Older Protestant commentaries understood Hebrews 13:5 as a reference to the todah, or thank offering, prescribed in Leviticus 7:12-15 (examples here). The todah was the offering a person made after having been saved from death. The offerer brought an animal—a symbol of the life that God had restored to him— to the Temple, along with unleavened bread. A portion of the animal and bread was offered by the priests on the Temple’s altar, with another portion set aside for a festal meal that the worshiper celebrated with family and friends. The meal began with the blessing of bread and wine. At its high point, the host lifted a cup of wine—the “cup of salvation” (Ps. 116:13)—and verbally proclaimed how God had saved him from death. In this way the todah was a true “sacrifice of praise.” In fact, the Septuagint, the Greek translation of the OT used throughout the Epistle to the Hebrews, referred to the todah by that exact term! [1]

The todah had steadily grown in importance since the time of King David. Psalms such as Psalms 22, 40, 69, and 105 were composed for its celebration. The ancient rabbis went so far as to claim that, “In the coming (messianic) age all sacrifices will cease, but the thank offering will never cease; all (religious) songs will cease, but the songs of thanks will never cease.” [2]

We would do well to remember that Jesus had a todah psalm on his lips as he hung dying upon the Cross, “My God, my God, why have you forsaken me?” (Ps. 22:1). That psalm began in lamentation but ended in praise, as the sufferer looked ahead to God’s saving intervention and his celebration of the todah, “From Thee comes my praise in the great congregation;/ my vows I will pay before those who fear Him./ The afflicted shall eat and be satisfied;/ those who seek Him shall praise the Lord!” (Ps. 22:25–26).

The todah psalms were fulfilled superabundantly in Christ, whom the Father saved not just from the threat of death, but from Sheol itself (Ps. 16:10–11). And the Eucharist (Greek for “thanksgiving”) that Jesus instituted at Passover, the night before he died, is the todah (“thanksgiving”) feast he celebrates with his family, the Church. The Lord celebrated it with the disciples at Emmaus just hours after his Resurrection (Lk. 24:27–35), and he has been celebrating it with his Church ever since! The Eucharistic liturgy is where the cup of salvation is held aloft and Christ’s mystical body proclaims, “When we eat this bread and drink this cup, we proclaim the death of the Lord” – the death that saves us – “until he comes again” (1 Cor. 11:26). This is what the author of the Epistle to the Hebrews made reference to when he told his readers to offer God a “sacrifice of praise—the fruit of lips that openly profess his name.

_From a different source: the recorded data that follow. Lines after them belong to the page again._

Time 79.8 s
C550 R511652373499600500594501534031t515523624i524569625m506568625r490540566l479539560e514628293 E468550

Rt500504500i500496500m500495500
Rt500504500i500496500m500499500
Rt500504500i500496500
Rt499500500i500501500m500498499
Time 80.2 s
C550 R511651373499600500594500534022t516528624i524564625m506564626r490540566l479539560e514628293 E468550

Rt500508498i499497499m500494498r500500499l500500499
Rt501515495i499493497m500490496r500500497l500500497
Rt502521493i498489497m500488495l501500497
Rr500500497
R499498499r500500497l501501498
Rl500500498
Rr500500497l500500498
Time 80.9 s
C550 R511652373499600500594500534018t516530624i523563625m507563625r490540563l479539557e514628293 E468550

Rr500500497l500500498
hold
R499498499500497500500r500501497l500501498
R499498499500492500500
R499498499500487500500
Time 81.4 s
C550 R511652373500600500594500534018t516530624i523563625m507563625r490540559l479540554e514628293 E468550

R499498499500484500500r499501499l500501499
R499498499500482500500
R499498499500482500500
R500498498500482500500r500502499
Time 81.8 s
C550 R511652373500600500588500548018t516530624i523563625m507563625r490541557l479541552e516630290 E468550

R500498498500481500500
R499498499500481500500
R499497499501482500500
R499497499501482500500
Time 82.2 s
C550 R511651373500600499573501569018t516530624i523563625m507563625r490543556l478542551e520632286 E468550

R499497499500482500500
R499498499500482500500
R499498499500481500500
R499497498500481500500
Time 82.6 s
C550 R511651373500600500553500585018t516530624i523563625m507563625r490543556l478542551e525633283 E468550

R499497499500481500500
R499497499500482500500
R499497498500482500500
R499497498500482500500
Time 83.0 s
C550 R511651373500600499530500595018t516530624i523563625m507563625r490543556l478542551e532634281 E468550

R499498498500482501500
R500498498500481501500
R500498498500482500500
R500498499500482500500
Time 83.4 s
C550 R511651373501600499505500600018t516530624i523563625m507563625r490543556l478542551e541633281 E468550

Look at those words within the larger context of the Epistle to the Hebrews. The epistle was addressed to Jewish Christians who had been ostracized from the synagogue and excluded from the sacrificial worship of the Temple. There were under incredible pressure to renounce their faith in Christ and be reconciled with their loved ones in the worship of the Temple. The author encourages them, “We have an altar from which those who minister at the tabernacle have no right to eat….Through Jesus, therefore, let us continually offer to God a sacrifice of praise—the fruit of lips that openly profess his name” (Heb. 13:9–15). We Christian do eat from an altar—the altar of the Cross—when we receive Christ in the Eucharist; and we join him in giving thanks and praise to the Father for having saved him—and through him, us—from the curse of death.

The author of Hebrews reminds his readers several times that, as the prophesied Messiah, Christ is “high priest in the order of Melchizedek” (Ps. 110:4). Melchizedek was a priest almost eighteen hundred years earlier, in the time of Abraham. He offered a thanksgiving sacrifice of bread and wine on Abraham’s behalf, after the latter’s defeat of a vastly superior force (Gen. 14:18-20).  Jesus, now risen and ascended, unites the Church to the eternal offering he makes of himself to the Father under the signs of bread and wine. This is the most obvious way that Jesus functions as a priest in the order of Melchizedek—the way that the author of Hebrews apparently considered too basic to need explanation!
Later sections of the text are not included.